Monday 31 October 2016

Tha Glory of the Mundane from Siena

Immediately after boasting that  hadn't seen a single dog turd, I did see one. But it was very dainty.

I did see massive frescos too. Siena has some of the earliest secular frescos apparently. It's a relief, because with crucifixion after crucifixion after crucifixion one does begin to feel one can have too much of a good thing.

The first secular frescos I saw were in a huge echoing building opposite the Duomo called Santa Maria della Scala. Not sure what she was doing up a ladder but perhaps on her way to heaven. It was the hospital in mediaeval times, and amazingly, was still being used in the late 20th century. In the long room where the beds of the sick were so recently lined up, there are frescos of people being treated hundreds of years ago in the very same room. A young man with a ghastly wound in his thigh is being tenderly washed prior to surgery. A couple of porters are carrying stretchers. A fat bored mink (sorry, 'monk' but I can't bear to correct it) is hearing confession from a very ill old man in bed.
The establishment also acted as an orphanage and cared for foundlings - in fact local woman overburdened with children could just come and donate their latest child knowing it would be well looked after. They had an army of wet nurses and one of the frescos showed them being paid. I had the place completely to myself and as there were seats, I spent a lot of time there.

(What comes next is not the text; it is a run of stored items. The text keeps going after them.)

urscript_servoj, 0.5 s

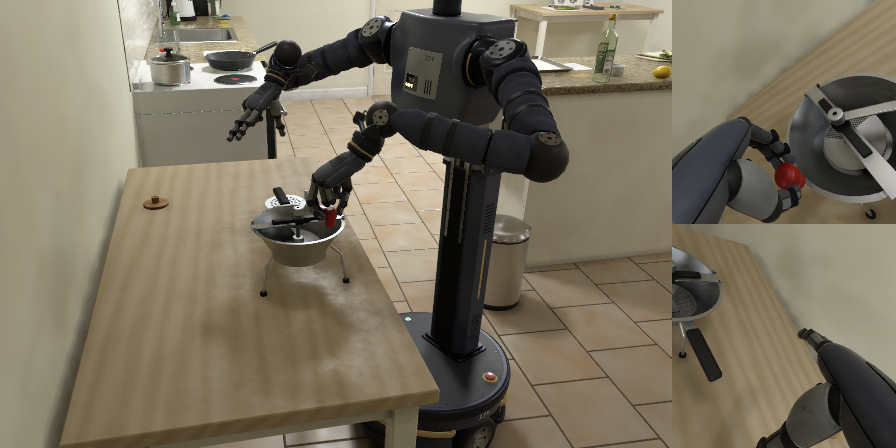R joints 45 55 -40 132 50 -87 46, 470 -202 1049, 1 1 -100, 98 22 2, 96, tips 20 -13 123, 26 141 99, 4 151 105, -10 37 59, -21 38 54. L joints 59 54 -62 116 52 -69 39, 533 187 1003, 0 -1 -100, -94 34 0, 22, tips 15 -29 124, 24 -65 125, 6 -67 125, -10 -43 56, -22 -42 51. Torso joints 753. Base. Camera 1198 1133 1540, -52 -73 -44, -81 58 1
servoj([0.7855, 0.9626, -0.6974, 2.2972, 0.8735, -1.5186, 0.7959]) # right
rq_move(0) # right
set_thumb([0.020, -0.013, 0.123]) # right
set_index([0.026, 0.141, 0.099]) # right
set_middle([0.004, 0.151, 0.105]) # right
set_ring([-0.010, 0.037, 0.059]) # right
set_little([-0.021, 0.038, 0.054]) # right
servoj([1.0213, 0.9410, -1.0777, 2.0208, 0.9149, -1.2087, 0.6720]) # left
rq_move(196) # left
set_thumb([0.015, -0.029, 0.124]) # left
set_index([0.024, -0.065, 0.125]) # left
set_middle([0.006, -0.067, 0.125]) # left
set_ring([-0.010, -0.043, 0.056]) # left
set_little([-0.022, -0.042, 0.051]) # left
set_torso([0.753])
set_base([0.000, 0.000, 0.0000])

I also visited the famous Allegory of Good Government in the Museo Civico. That's the one which includes a personification of Pax as a girl relaxing on a sofa holding a palm frond or olive branch and reading a magazine. (I was lying about the magazine.) In the same painting there are quite a few
armed guards, bad hombres in handcuffs and indeed, almost on the lap of Justice herself, a severed head. The implication being that Peace wouldn't be able to sprawl in that carefree manner were it not
for the First Responders.
Good Government is reflected in an attractive townscape showing girls dancing to a golden tambourine, a bloke buying shoes, somebody giving a lecture, and outside the city walls, a team working with pick axes, a plough, hunting with dogs and a nice black and white pig. Once again, it's hovered over by an angel holding a miniature Polly Pocket size gallows. (Stocking filler idea?) The message is loud and clear.
Bad Government is represented by a devilish looking guy with horns but his fresco has been much damaged. I did manage to see one murder though and I guess there were originally plenty more.

Oh how I wish my eyesight, knees and Latin were in better nick.

After all that I went to the Campo and was faced with a pizza almost as large as the Campo itself. Of course I didn't normally eat there - I'm not completely daft - but it was my last sunlit moment in sunlit
 Siena so I wanted to wallow slightly. Lots of people sit or lie down in the Campo but if I were to do so I fear the paramedics would be called.

I was nerving myself up for Florence, but as it turned out, even a whole bodyful of nerves wasn't going to be enough.









Saturday 29 October 2016

Siena

If you've never been to Siena, come. If you've ever been, come back. I came back. It's my sixth visit but I haven't been here for seventeen years. The Rough Guide describes it as 'immediately ravishing and endlessly mysterious' (or something - haven't got the quote to hand). They're not wrong. It's a tiny city but on such a grand scale.
Endless staircases and ravines of rosy brick. Chasms of ancient windows. Marble staircases as is heaven - or so I'm told. And then the Campo. A dream-like space. The atmosphere of happy antiquity enfolds you.
There are little dogs everywhere but I haven't seen a single turd.
As for the Duomo... Every inch of it offers a decorative feast.
I dreamt last night I was kissed by Jacob Rees-Mogg, but even that couldn't spoil my mood of exaltation.